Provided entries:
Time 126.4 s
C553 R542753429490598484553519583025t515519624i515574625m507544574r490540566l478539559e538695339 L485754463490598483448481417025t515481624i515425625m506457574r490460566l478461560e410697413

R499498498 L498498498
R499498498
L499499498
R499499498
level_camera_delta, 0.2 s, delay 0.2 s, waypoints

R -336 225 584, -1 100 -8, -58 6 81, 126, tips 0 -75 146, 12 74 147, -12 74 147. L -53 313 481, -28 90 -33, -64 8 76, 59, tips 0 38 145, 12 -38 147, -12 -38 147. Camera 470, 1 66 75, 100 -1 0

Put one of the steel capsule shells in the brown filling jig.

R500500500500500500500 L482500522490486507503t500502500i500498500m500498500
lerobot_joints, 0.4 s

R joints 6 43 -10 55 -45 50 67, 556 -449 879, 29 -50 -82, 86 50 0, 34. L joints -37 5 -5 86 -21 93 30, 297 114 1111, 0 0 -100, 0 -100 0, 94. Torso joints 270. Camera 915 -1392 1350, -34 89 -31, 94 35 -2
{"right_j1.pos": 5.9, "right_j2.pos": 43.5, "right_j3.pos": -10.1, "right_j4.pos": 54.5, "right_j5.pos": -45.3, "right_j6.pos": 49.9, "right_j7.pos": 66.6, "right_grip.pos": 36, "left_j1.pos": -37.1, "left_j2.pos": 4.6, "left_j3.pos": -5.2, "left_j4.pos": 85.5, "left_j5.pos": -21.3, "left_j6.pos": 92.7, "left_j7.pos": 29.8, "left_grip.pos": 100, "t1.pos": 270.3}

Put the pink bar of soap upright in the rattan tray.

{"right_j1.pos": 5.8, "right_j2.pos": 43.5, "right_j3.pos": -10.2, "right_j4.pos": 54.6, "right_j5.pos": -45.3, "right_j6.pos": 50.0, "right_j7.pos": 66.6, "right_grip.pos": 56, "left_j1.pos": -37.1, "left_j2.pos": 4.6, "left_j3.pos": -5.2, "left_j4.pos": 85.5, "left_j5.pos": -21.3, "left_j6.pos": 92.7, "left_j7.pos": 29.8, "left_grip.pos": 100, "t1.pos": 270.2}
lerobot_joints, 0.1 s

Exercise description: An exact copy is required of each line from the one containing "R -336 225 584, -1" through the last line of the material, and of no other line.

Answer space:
R -336 225 584, -1 100 -8, -58 6 81, 126, tips 0 -75 146, 12 74 147, -12 74 147. L -53 313 481, -28 90 -33, -64 8 76, 59, tips 0 38 145, 12 -38 147, -12 -38 147. Camera 470, 1 66 75, 100 -1 0

Put one of the steel capsule shells in the brown filling jig.

R500500500500500500500 L482500522490486507503t500502500i500498500m500498500
lerobot_joints, 0.4 s

R joints 6 43 -10 55 -45 50 67, 556 -449 879, 29 -50 -82, 86 50 0, 34. L joints -37 5 -5 86 -21 93 30, 297 114 1111, 0 0 -100, 0 -100 0, 94. Torso joints 270. Camera 915 -1392 1350, -34 89 -31, 94 35 -2
{"right_j1.pos": 5.9, "right_j2.pos": 43.5, "right_j3.pos": -10.1, "right_j4.pos": 54.5, "right_j5.pos": -45.3, "right_j6.pos": 49.9, "right_j7.pos": 66.6, "right_grip.pos": 36, "left_j1.pos": -37.1, "left_j2.pos": 4.6, "left_j3.pos": -5.2, "left_j4.pos": 85.5, "left_j5.pos": -21.3, "left_j6.pos": 92.7, "left_j7.pos": 29.8, "left_grip.pos": 100, "t1.pos": 270.3}

Put the pink bar of soap upright in the rattan tray.

{"right_j1.pos": 5.8, "right_j2.pos": 43.5, "right_j3.pos": -10.2, "right_j4.pos": 54.6, "right_j5.pos": -45.3, "right_j6.pos": 50.0, "right_j7.pos": 66.6, "right_grip.pos": 56, "left_j1.pos": -37.1, "left_j2.pos": 4.6, "left_j3.pos": -5.2, "left_j4.pos": 85.5, "left_j5.pos": -21.3, "left_j6.pos": 92.7, "left_j7.pos": 29.8, "left_grip.pos": 100, "t1.pos": 270.2}
lerobot_joints, 0.1 s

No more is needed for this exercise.